Der Hass - Prediger und seine Hass - Rede  - QR Code Friendly
Als der Leserbriefschreiber fünf Jahre alt war, hörte er zum ersten Male eine Rede Hitlers im Radio, damals „Volksempfänger“ genannt. Ich war entsetzt. Nach dem Ende der Rede fragte ich meine Eltern: „Warum war denn der Onkel so böse?“Die Antwort meiner Eltern weiß ich nicht mehr. Ich hatte die erste Hass – Rede meines Lebens gehört.

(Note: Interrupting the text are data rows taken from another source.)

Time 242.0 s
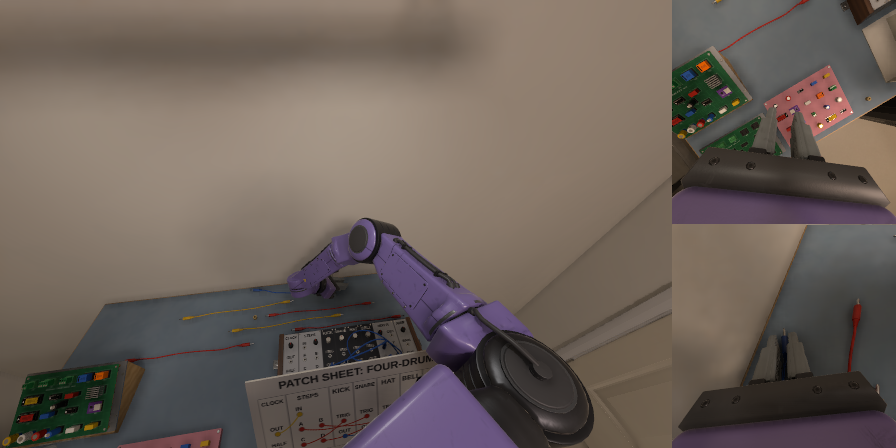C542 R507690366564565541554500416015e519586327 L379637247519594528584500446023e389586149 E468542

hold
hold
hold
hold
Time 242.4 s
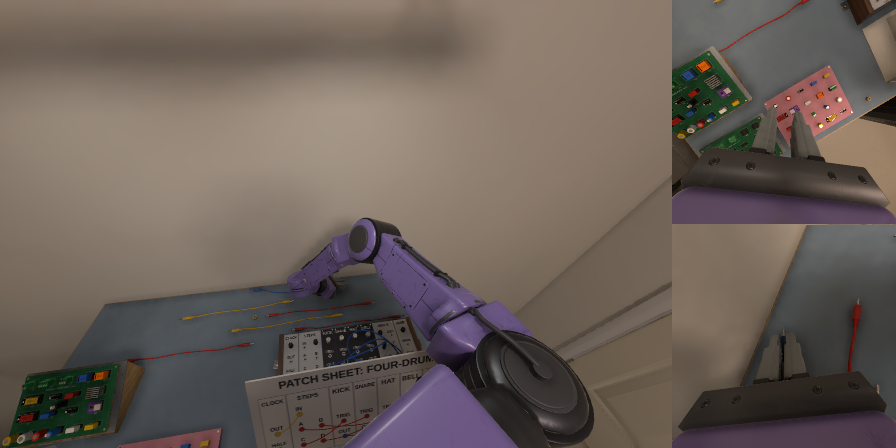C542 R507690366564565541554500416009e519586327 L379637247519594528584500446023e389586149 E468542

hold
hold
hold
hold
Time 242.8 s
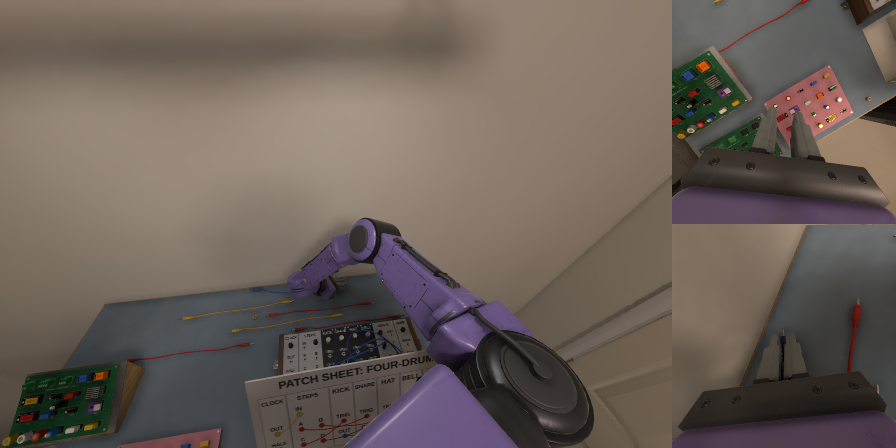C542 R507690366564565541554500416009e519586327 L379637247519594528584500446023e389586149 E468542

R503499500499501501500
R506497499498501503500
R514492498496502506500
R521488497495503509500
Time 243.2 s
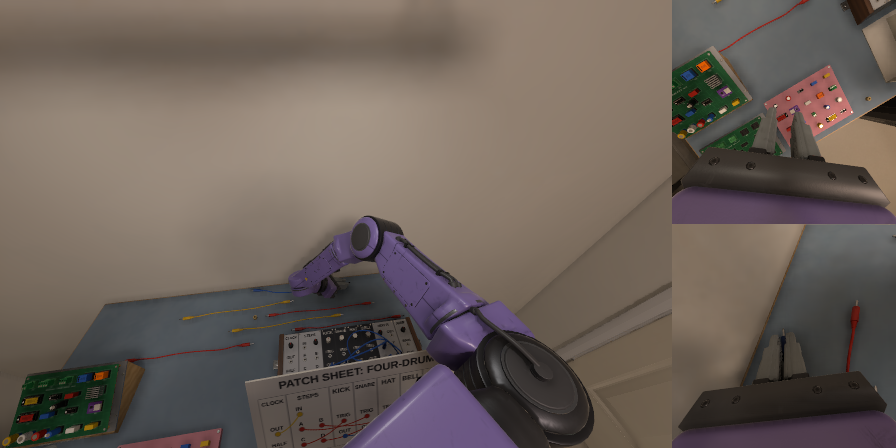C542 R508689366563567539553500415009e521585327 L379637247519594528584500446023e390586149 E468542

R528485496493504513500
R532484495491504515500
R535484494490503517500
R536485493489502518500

Hass ist ein Seelengift, das durch Ansteckung von Mensch zu Mensch – oder auch durch elektronische und soziale Medien – weiterverbreitet  wird und den Verstand lähmt. Wir Deutschen tun zu wenig dagegen. Eine Änderung und Ergänzung des Grundgesetzes ist überfällig wie folgt: „Jedermann hat das Recht, seine Meinung in Wort, Schrift und Bild frei zu äußern mit der Einschränkung, dass Hassreden eine Straftat sind.“

Die Hassprediger Hitler, Mussolini und Goebbels haben im Zweiten Weltkrieg mit der Methode der Hasserzeugung ganz Europa in den Abgrund gehetzt und 50 Millionen Tote produziert. Wehret den erneuten Anfängen!

Alexander Gauland hat im Bundestag erklärt (Zitat): „Wir werden sie jagen!“ Er unterdrückte den Zusatz:“und zur Strecke bringen!“Am Ende einer Jagd gibt es immer einen oder mehrere Tote. An wen dachte Alexander Gauland da?

Wenn Gauland es „nicht so gemeint haben sollte“, dann sollte er künftig seine Bundestagsreden mit mehr geistiger und verbaler Disziplin vorbereiten und halten, wie es eines Bundestagsabgeordneten würdig ist.

Der Erzeugung und Verbreitung von Hass muss dringend in Deutschland, Europa und der ganzen Welt gesetzlich begegnet werden, sonst wird eines Tages ein Flächenbrand des Hasses die menschliche Zivilisation vernichten.

Der „dickste Brocken“, der überwunden werden muss, ist der „Oberhasser“ im Weißen Haus!

Im Übrigen, Herr Gauland, die Hauptursache unseres Flüchtlingsproblems ist nicht eine zu mitleidige Bundeskanzlerin, sondern der Bruch des durch alle Regierungen der Welt ihren Völkern in der Präambel der Charta der Vereinten Nationen 1945 gegebene Versprechens: „Wir, die Völker der Vereinten Nationen, sind fest entschlossen, künftige Generationen vor der Geißel des Krieges zu bewahren!“Die Folge des Bruches dieses Versprechens ist das globale Flüchtlingsproblem.

Meine Damen und Herren Mitglieder der AfD, stecken Sie Ihre Nasen doch bitte einmal in die immer noch gültige Charta der Vereinten Nationen und geben Sie sich selber Nachhilfeunterricht in Geschichte!